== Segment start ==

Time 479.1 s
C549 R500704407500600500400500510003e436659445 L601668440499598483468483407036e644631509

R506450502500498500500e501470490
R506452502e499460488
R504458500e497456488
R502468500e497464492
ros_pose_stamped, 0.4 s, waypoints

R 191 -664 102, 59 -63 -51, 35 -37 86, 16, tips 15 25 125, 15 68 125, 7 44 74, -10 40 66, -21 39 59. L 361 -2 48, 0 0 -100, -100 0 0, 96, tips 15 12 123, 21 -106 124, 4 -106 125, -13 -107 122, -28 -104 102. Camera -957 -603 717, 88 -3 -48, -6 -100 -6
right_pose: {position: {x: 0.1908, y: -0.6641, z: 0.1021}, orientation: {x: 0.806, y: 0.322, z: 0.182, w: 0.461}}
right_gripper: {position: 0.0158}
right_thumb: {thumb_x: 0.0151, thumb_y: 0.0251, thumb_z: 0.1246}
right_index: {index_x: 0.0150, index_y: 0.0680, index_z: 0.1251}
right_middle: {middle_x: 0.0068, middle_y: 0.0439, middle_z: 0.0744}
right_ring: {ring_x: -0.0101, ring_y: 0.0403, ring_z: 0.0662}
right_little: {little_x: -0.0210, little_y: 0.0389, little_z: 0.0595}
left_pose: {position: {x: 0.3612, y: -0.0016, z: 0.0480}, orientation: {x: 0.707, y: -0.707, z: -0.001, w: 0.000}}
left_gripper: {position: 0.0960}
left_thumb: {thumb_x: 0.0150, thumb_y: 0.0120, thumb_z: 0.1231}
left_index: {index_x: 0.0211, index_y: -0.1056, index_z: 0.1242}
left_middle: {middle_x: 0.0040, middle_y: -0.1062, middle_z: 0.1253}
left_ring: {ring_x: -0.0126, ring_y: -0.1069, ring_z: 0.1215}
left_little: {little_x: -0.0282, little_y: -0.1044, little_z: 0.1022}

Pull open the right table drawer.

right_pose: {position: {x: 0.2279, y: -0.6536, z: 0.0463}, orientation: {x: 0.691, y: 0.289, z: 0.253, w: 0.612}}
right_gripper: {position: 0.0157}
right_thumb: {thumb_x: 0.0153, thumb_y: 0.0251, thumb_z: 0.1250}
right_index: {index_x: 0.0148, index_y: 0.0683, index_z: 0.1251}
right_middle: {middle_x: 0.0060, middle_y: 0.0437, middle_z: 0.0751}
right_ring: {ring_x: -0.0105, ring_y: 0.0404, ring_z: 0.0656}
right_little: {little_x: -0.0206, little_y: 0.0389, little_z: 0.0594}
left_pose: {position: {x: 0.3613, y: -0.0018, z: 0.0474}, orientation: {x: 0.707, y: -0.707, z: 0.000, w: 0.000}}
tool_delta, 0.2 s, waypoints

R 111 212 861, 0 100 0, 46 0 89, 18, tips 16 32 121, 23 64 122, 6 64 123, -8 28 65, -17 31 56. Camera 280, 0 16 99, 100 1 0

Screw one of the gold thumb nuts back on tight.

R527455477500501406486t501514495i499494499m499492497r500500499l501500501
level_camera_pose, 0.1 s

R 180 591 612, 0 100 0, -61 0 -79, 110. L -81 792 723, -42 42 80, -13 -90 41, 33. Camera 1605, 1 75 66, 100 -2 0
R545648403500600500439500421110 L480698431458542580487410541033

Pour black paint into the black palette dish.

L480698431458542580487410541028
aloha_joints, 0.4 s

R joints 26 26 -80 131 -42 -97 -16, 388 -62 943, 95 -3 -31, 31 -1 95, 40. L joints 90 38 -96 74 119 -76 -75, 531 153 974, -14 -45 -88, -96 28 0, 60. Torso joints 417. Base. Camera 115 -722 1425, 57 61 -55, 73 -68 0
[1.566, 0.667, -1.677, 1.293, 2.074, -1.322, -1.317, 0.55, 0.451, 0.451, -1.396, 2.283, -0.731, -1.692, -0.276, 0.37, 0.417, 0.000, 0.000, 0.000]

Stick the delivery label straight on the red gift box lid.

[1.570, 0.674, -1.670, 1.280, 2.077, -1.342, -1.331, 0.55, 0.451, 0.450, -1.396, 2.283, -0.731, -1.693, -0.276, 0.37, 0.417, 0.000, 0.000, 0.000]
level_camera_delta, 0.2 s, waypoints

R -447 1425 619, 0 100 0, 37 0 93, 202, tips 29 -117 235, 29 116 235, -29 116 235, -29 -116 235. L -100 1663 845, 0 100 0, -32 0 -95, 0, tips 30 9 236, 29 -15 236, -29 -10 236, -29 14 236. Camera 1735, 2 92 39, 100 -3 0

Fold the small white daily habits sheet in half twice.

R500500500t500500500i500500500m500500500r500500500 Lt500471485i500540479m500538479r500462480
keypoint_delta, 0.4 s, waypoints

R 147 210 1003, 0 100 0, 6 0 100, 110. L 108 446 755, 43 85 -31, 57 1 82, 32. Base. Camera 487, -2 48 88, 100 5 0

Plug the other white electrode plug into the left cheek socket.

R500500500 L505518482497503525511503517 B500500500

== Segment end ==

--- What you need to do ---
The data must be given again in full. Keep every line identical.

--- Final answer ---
Time 479.1 s
C549 R500704407500600500400500510003e436659445 L601668440499598483468483407036e644631509

R506450502500498500500e501470490
R506452502e499460488
R504458500e497456488
R502468500e497464492
ros_pose_stamped, 0.4 s, waypoints

R 191 -664 102, 59 -63 -51, 35 -37 86, 16, tips 15 25 125, 15 68 125, 7 44 74, -10 40 66, -21 39 59. L 361 -2 48, 0 0 -100, -100 0 0, 96, tips 15 12 123, 21 -106 124, 4 -106 125, -13 -107 122, -28 -104 102. Camera -957 -603 717, 88 -3 -48, -6 -100 -6
right_pose: {position: {x: 0.1908, y: -0.6641, z: 0.1021}, orientation: {x: 0.806, y: 0.322, z: 0.182, w: 0.461}}
right_gripper: {position: 0.0158}
right_thumb: {thumb_x: 0.0151, thumb_y: 0.0251, thumb_z: 0.1246}
right_index: {index_x: 0.0150, index_y: 0.0680, index_z: 0.1251}
right_middle: {middle_x: 0.0068, middle_y: 0.0439, middle_z: 0.0744}
right_ring: {ring_x: -0.0101, ring_y: 0.0403, ring_z: 0.0662}
right_little: {little_x: -0.0210, little_y: 0.0389, little_z: 0.0595}
left_pose: {position: {x: 0.3612, y: -0.0016, z: 0.0480}, orientation: {x: 0.707, y: -0.707, z: -0.001, w: 0.000}}
left_gripper: {position: 0.0960}
left_thumb: {thumb_x: 0.0150, thumb_y: 0.0120, thumb_z: 0.1231}
left_index: {index_x: 0.0211, index_y: -0.1056, index_z: 0.1242}
left_middle: {middle_x: 0.0040, middle_y: -0.1062, middle_z: 0.1253}
left_ring: {ring_x: -0.0126, ring_y: -0.1069, ring_z: 0.1215}
left_little: {little_x: -0.0282, little_y: -0.1044, little_z: 0.1022}

Pull open the right table drawer.

right_pose: {position: {x: 0.2279, y: -0.6536, z: 0.0463}, orientation: {x: 0.691, y: 0.289, z: 0.253, w: 0.612}}
right_gripper: {position: 0.0157}
right_thumb: {thumb_x: 0.0153, thumb_y: 0.0251, thumb_z: 0.1250}
right_index: {index_x: 0.0148, index_y: 0.0683, index_z: 0.1251}
right_middle: {middle_x: 0.0060, middle_y: 0.0437, middle_z: 0.0751}
right_ring: {ring_x: -0.0105, ring_y: 0.0404, ring_z: 0.0656}
right_little: {little_x: -0.0206, little_y: 0.0389, little_z: 0.0594}
left_pose: {position: {x: 0.3613, y: -0.0018, z: 0.0474}, orientation: {x: 0.707, y: -0.707, z: 0.000, w: 0.000}}
tool_delta, 0.2 s, waypoints

R 111 212 861, 0 100 0, 46 0 89, 18, tips 16 32 121, 23 64 122, 6 64 123, -8 28 65, -17 31 56. Camera 280, 0 16 99, 100 1 0

Screw one of the gold thumb nuts back on tight.

R527455477500501406486t501514495i499494499m499492497r500500499l501500501
level_camera_pose, 0.1 s

R 180 591 612, 0 100 0, -61 0 -79, 110. L -81 792 723, -42 42 80, -13 -90 41, 33. Camera 1605, 1 75 66, 100 -2 0
R545648403500600500439500421110 L480698431458542580487410541033

Pour black paint into the black palette dish.

L480698431458542580487410541028
aloha_joints, 0.4 s

R joints 26 26 -80 131 -42 -97 -16, 388 -62 943, 95 -3 -31, 31 -1 95, 40. L joints 90 38 -96 74 119 -76 -75, 531 153 974, -14 -45 -88, -96 28 0, 60. Torso joints 417. Base. Camera 115 -722 1425, 57 61 -55, 73 -68 0
[1.566, 0.667, -1.677, 1.293, 2.074, -1.322, -1.317, 0.55, 0.451, 0.451, -1.396, 2.283, -0.731, -1.692, -0.276, 0.37, 0.417, 0.000, 0.000, 0.000]

Stick the delivery label straight on the red gift box lid.

[1.570, 0.674, -1.670, 1.280, 2.077, -1.342, -1.331, 0.55, 0.451, 0.450, -1.396, 2.283, -0.731, -1.693, -0.276, 0.37, 0.417, 0.000, 0.000, 0.000]
level_camera_delta, 0.2 s, waypoints

R -447 1425 619, 0 100 0, 37 0 93, 202, tips 29 -117 235, 29 116 235, -29 116 235, -29 -116 235. L -100 1663 845, 0 100 0, -32 0 -95, 0, tips 30 9 236, 29 -15 236, -29 -10 236, -29 14 236. Camera 1735, 2 92 39, 100 -3 0

Fold the small white daily habits sheet in half twice.

R500500500t500500500i500500500m500500500r500500500 Lt500471485i500540479m500538479r500462480
keypoint_delta, 0.4 s, waypoints

R 147 210 1003, 0 100 0, 6 0 100, 110. L 108 446 755, 43 85 -31, 57 1 82, 32. Base. Camera 487, -2 48 88, 100 5 0

Plug the other white electrode plug into the left cheek socket.

R500500500 L505518482497503525511503517 B500500500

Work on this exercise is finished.